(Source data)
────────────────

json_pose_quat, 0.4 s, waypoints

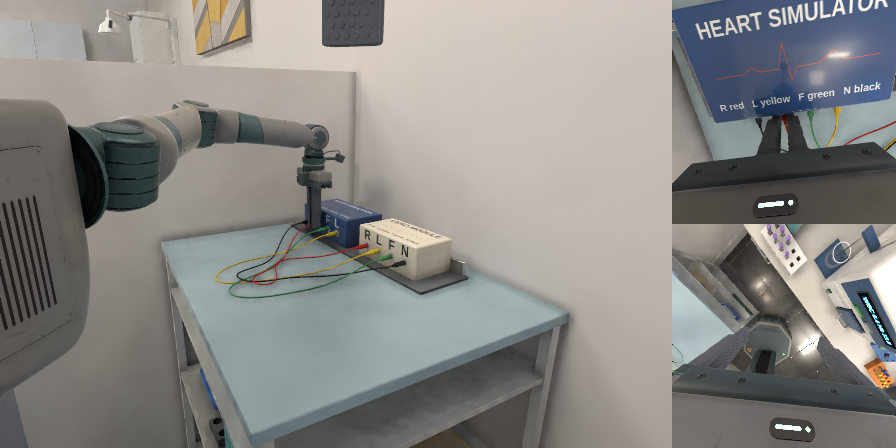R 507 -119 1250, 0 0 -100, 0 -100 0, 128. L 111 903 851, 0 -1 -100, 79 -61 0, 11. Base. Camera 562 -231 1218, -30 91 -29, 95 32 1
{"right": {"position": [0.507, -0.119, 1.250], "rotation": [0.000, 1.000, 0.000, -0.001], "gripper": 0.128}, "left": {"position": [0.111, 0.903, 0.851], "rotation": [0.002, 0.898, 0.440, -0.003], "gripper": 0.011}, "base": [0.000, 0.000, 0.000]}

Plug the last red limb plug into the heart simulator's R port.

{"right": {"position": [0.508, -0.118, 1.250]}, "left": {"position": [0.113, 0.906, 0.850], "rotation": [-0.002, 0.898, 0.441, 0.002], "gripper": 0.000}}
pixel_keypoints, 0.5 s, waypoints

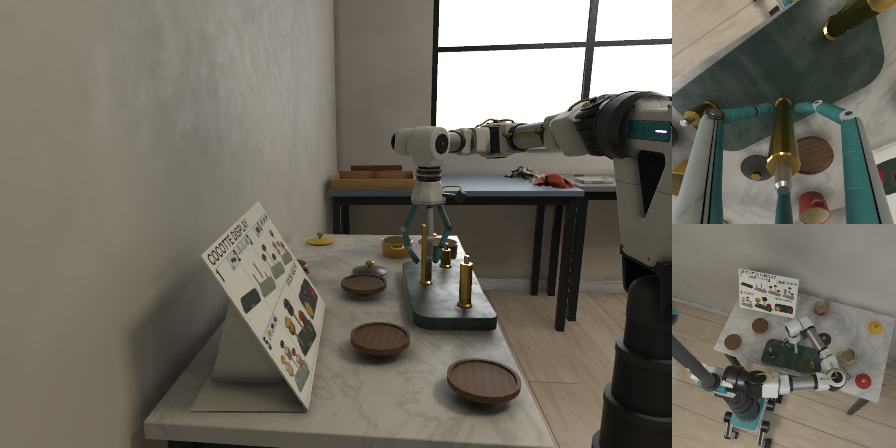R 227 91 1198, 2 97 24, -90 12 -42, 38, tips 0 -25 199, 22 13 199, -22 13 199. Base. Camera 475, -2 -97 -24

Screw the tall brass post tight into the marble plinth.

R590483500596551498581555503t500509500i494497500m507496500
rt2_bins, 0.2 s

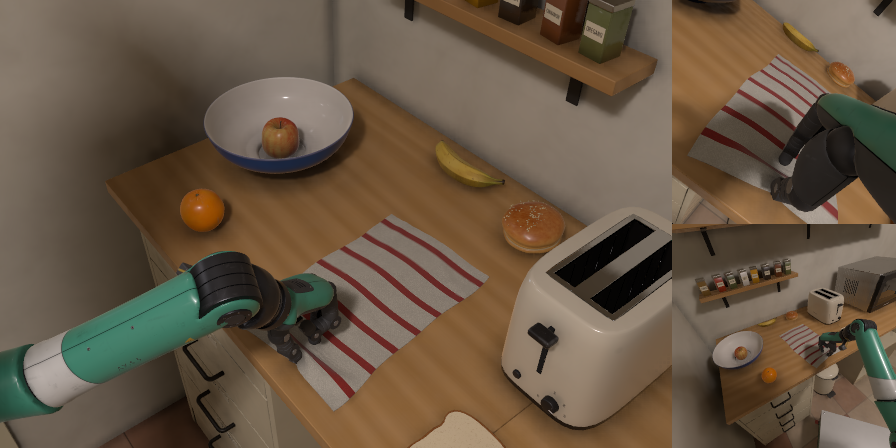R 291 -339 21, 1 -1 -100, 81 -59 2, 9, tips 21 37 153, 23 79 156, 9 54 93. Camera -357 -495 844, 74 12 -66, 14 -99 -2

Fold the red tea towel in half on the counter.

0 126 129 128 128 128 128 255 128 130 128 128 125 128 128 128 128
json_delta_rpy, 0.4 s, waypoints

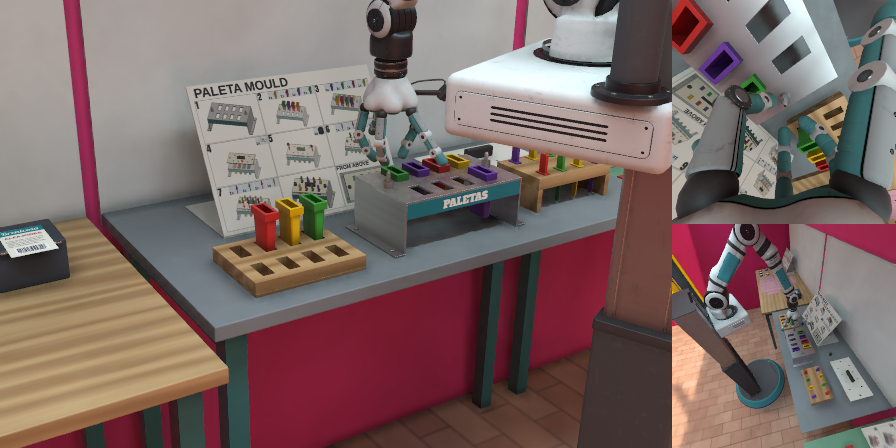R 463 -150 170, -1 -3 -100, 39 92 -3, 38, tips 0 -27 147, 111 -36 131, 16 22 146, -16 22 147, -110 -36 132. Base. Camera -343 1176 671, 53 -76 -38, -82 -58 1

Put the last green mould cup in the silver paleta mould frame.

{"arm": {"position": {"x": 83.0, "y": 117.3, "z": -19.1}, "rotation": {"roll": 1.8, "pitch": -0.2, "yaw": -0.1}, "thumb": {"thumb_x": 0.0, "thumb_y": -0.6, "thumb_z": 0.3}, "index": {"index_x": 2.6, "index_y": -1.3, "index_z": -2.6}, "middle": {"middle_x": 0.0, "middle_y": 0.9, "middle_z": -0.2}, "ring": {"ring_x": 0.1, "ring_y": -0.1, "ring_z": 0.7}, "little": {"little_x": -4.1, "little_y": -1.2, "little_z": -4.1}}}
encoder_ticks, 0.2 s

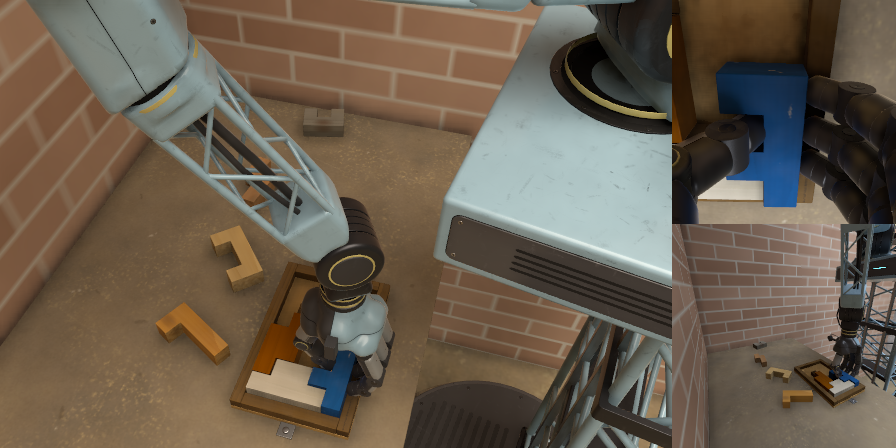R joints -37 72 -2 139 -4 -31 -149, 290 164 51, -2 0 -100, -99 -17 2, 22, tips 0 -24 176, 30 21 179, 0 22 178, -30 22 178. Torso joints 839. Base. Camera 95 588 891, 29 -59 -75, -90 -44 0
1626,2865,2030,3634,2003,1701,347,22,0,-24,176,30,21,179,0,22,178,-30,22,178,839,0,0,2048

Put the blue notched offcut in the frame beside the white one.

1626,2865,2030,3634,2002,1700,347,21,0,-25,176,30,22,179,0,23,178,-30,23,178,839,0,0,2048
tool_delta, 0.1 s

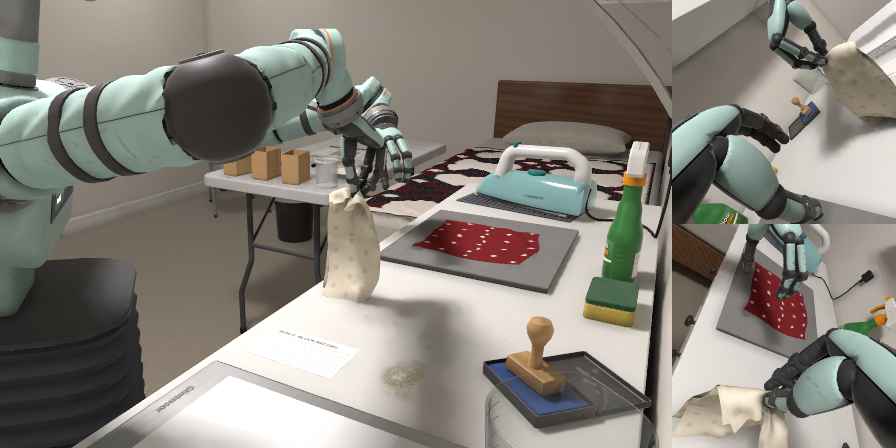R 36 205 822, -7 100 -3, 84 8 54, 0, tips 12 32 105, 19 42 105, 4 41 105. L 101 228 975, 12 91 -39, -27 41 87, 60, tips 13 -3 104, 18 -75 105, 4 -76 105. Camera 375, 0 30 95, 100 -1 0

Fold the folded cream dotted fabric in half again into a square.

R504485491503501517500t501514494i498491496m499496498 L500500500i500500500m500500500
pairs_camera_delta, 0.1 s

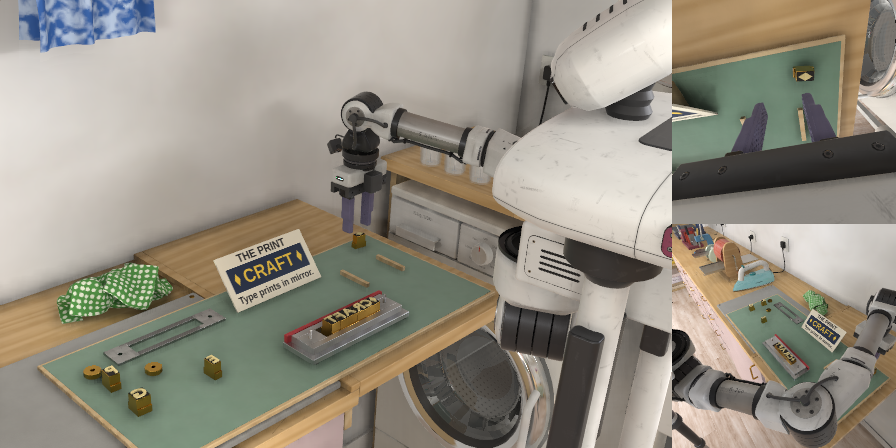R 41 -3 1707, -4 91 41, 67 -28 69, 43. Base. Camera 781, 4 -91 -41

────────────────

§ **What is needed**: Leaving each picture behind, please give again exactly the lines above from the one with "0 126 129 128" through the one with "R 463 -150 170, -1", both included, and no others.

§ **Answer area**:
0 126 129 128 128 128 128 255 128 130 128 128 125 128 128 128 128
json_delta_rpy, 0.4 s, waypoints

R 463 -150 170, -1 -3 -100, 39 92 -3, 38, tips 0 -27 147, 111 -36 131, 16 22 146, -16 22 147, -110 -36 132. Base. Camera -343 1176 671, 53 -76 -38, -82 -58 1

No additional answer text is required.